Maybe that mechanical beast of hers was part of the attraction. He couldn't be sure, as lovers never can. Her big smelly crane was straight out of a circus convoy - slow, fat, squat, bizarre. And it was legal for her to drive it on her car licence, and pay less road tax than a car-owner paid. That was a nice little loophole in the law, that Danielle was allowed the same cheap tax disc as a circus troupe, a showman's licence. How he'd admired her when she'd explained that little number. It beat Sainsbury's food skips any day.

Quickly he gathered the cords of his smoking jacket and tied them, then hit the little lever above the coach door. With a hiss of expelled air, the door slowly opened. He liked to impress. And there, at the foot of the steps, stood Danielle.

"Hello," she said, and bounced up the steps to stand level with him, smiling like an angel. "Wow, it's hot in here."

"It's nice, don't you think?"

Danielle unpopped the breast pocket of her bikers jacket and took out a long, fat cigarette, slipping it into her ruby-red lips and lighting it in a single move. She wriggled out of the jacket, bumping her elbows gently into Roger's chest without attempting to find more space for herself, then handed the jacket to him as she inhaled deeply. Roger tossed it casually down the length of the coach, so happy that it landed squarely on the bed at the rear.

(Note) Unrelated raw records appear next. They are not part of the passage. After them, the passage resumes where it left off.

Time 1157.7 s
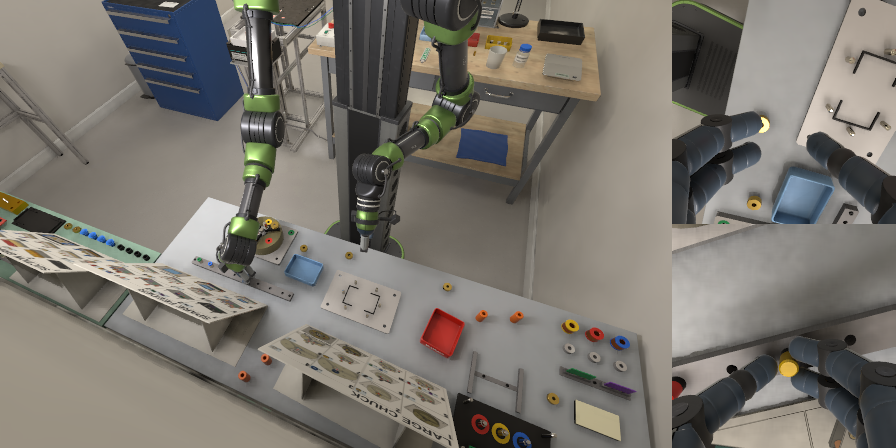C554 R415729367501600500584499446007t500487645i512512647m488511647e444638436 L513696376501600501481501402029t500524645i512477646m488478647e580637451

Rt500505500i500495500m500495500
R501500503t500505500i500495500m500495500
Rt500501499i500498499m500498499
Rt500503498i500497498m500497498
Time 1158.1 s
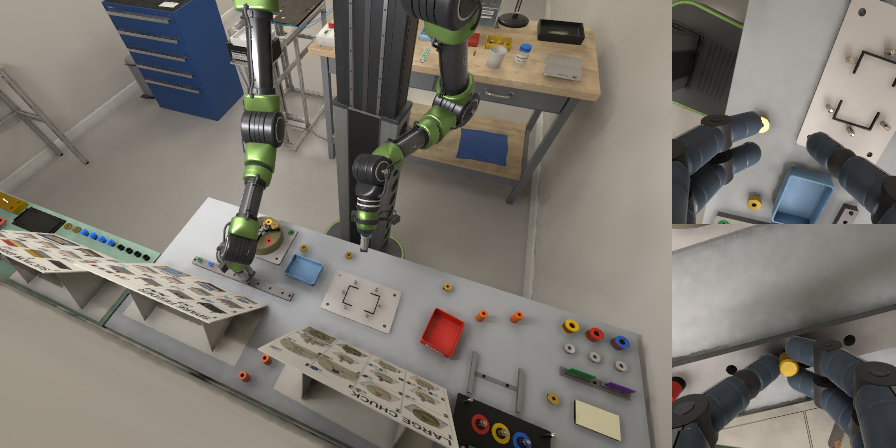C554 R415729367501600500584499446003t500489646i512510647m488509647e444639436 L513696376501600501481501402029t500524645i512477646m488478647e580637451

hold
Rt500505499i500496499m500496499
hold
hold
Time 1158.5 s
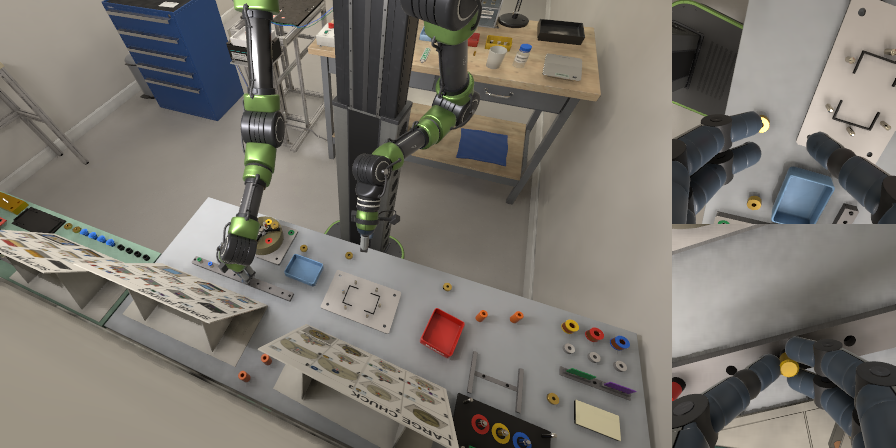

He tried not to get an erection, this immediate just wasn't cool, but in the end he had to rely on the smoking jacket for concealment. He'd never seen her dressed like this. She looked stunning. A tight black singlet that made the most of her beautiful bosom (it was easy to ignore the pink stain down the side) and Lycra leggings that might have been thrown away after an Alsatian had taken a liking to them. But boy! they took his breath away. Both her knees were showing, and if that wasn't pretty enough, there was an enormous rip up the inside of one thigh. All Roger wanted to do was place his hand down there and tickle the pink flesh, but he was on best behaviour, so instead he raised a grin and looked directly into her hazel eyes.

She took the big cigarette from her mouth and placed it in his, holding it there for a moment with her fingers. "It goes with your smoking jacket," she said, picking at the hole in the jacket's silken belly with her free hand. "I love it. And this was such a nice idea, meeting up in a field outside Baunton. How did you discover this place?"

"Oh, I've parked up here a few times," he said, as casually as he could. "It's quiet."

"And such a view!" She wiggled her hips as she walked away, she'd never done that before but she was doing it now, he could swear it. It didn't help at all.

"Yes," he said, breathing steadily. "I think it looks like a dandelion."

She laughed, still looking out of the coach's broad side-windows over the trees at the gold and silver Milky Way on its side. "You're right," she said, without looking at him. "What's for tea?"

"Nettle soup. Garlic lentils with rice."

"You're so sweet."

He'd almost regained control over his body, until she turned off the gas rings, with deliberation, and sashayed back to him and popped her smoky tongue into his mouth, and wrapped her arms around him and pressed her ragged Lycra against his jeans.

"That's the great thing about vegetarian food," she said. "It can wait."